Understanding cause and effect
This resource list is designed to provide students with the opportunity to:
- use and interpret scatter graphs of bivariate data;
- recognise correlation and know that it does not indicate causation;
- draw estimated lines of best fit;
- make predictions;
- interpolate and extrapolate apparent trends whilst knowing the dangers of so doing.
Visit the secondary mathematics webpage to access all lists.
Correlation
This unit considers the relationship between two quantities, known as correlation. If the two quantities are height of father and height of son, then we often want to know the extent to which 'tall fathers have tall sons'. Two quantities may be correlated quite strongly while another two quantities may be correlated quite weakly.
In this unit students explore how to assess the extent to which two things are correlated. They will be able to use a mathematical formula for deriving a single figure that represents how strong the connection is between two quantities.
More specifically the objectives for this unit are that students will be able to:
- calculate Spearman's rank correlation coefficient from suitable data;
- recognise and distinguish between positive, negative and zero correlation;
- understand that a significant correlation between two variables does not necessarily imply a direct causal relationship between the variables.
The resource is quiet complex but could be used to generate ideas for ways to explore correlation and challenge misconceptions about cause and effect.

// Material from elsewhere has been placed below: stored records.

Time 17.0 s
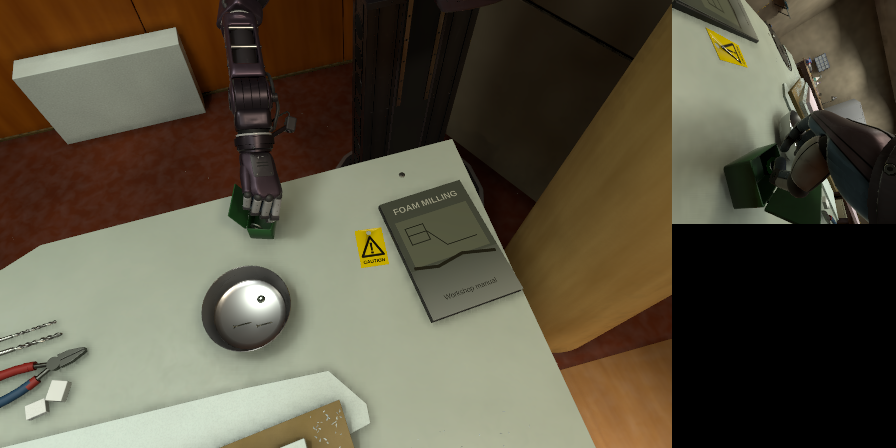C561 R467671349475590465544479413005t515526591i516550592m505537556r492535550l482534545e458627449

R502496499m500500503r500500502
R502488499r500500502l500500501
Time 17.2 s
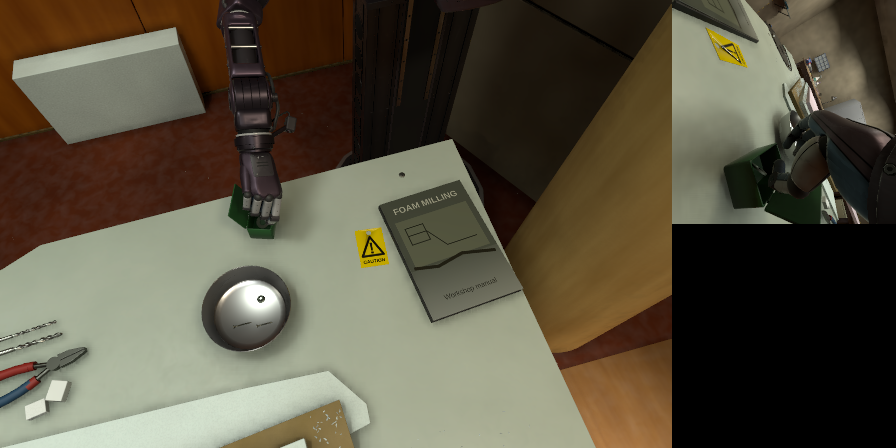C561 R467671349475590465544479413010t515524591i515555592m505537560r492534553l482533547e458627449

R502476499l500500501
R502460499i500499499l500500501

This resource could be used to challenge more able students.
Let's Compare Feet!
This resource contains a starter activity which explores data analysis and what conclusions can and cannot be drawn from scatter graphs. This can be used to discuss correlation, trends, continuous and discontinuous data, extrapolation and lines of best fit.

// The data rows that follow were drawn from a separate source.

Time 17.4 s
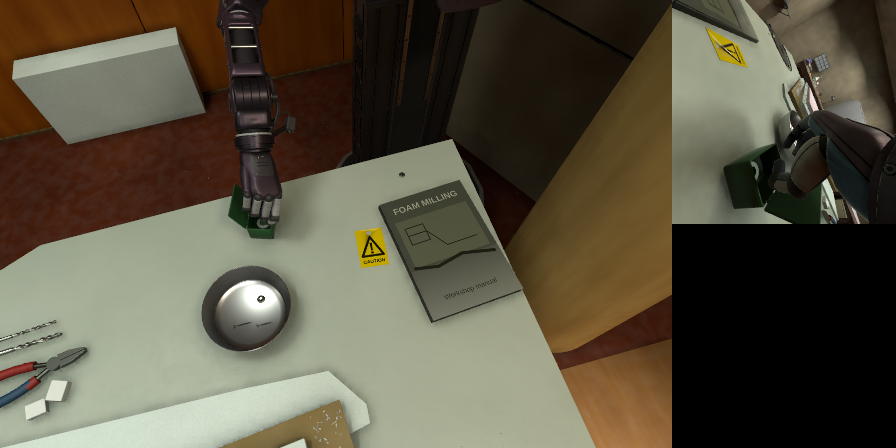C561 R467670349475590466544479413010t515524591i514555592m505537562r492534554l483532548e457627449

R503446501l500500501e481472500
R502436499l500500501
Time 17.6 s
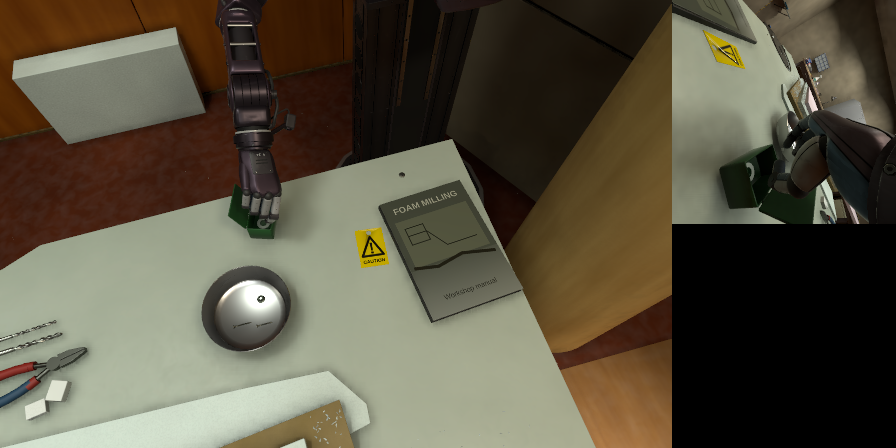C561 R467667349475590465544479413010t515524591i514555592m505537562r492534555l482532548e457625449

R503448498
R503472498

Mini-course 5: Scatterplots - Health and Growth
This resource can be used to extend understanding of scatter graphs. Making Sense of Data is about relationships between two, or more, quantities, looked at by plotting graphs of one against the other.
As a result of this mini-course students should:
- look at the shape of the scatterplot before making any calculations
- pay attention in a scatterplot to outlying points, curvature, clustering in one region of the plot and differences across the plot in the variability of a variable
- know that a relationship is not a cause
- understand what different correlations look like on a scatterplot
- know how to fit a resistant straight line
- look at residuals from a fit
- know how to look for a re-expression to straighten a curved plot
- try plotting ranks if either variable is unevenly distributed
- allow for the effect of a variable by fitting and removing it
- know that selecting one group of cases may very much alter the correlation
Health and medical provision forms an introduction to looking at scatterplots, and could be used on its own for that purpose.

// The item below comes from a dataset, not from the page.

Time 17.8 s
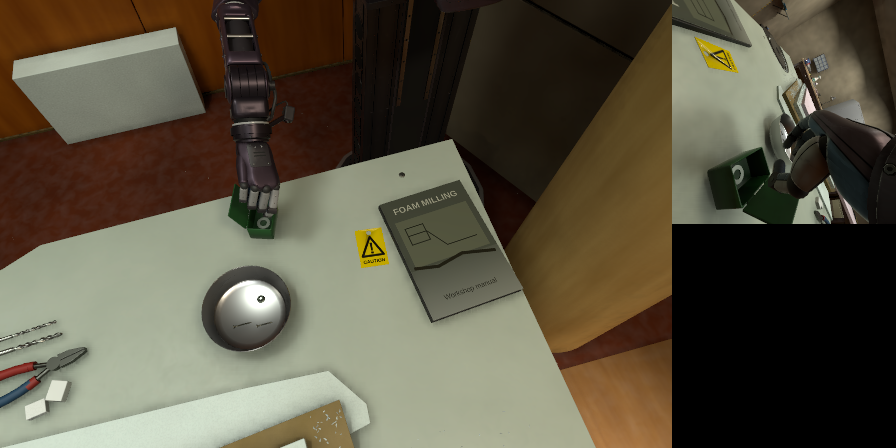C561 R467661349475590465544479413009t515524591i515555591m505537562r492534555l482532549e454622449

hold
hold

Focus Year 10/11 Handling Data Extension
This Handling Data Focus book is aimed at more able students. The content deals with a range of handling data ideas in significant depth. Some of the activities could well be used as extension material for other schemes. Activities are designed to provoke considerable thought and discussion.
The section on Cities of the world includes a range of ideas in which scatter diagrams are used to identify correlation.
Statistics in Your World - Level 4
The unit entitled ‘Smoking and Health’ examines some of the major diseases common among people who smoke. A scatter graph of smoking and birth weight is examined, and students are asked to look at other evidence and consider whether smoking is harmful. Critical appraisal is invited of some conclusions of the Royal College of Physicians report Smoking OR Health (1977). On completing this unit students will have practised reading tables, plotting graphs, drawing and considering inferences, interpreting tables and data, comparing two or more sets of data, describing and assessing trends, plotting and reading bar charts, using and interpreting death rates, reading time series, calculating percentage changes and using them for comparison, interpreting statements using the word ‘average’ and making a critical assessment of other comments based on data. They will be more aware of data sources, the problems of data comparison, the distinction between correlation and causality, the data connecting smoking with various aspects of health and the distinction between conclusions shown from cross-sectional and longitudinal studies.
The unit: ‘Equal Pay’ requires students to investigate whether the Equal Pay Act is working, by applying statistical techniques, and considers some of the inherent problems in making comparisons. The median, cumulative percentages and the interquartile range are covered.
For each unit there are comprehensive teacher's notes giving an overview of the unit, the aims and objectives for that unit, and prior learning or prerequisites and the equipment required.
Correlation
The first activity in this interactive excel file shows a set of data in a scatter plot. The line of best fit can be drawn and a description of the type of correlation can be revealed along with the equation of the trend line. The second activity shows the value of cars at various ages. The scatter plot shows the data and there are a few questions to be answered about the correlation and based on the use of the line of best fit. There are three more sheets of questions which may be suitable for use in the classroom.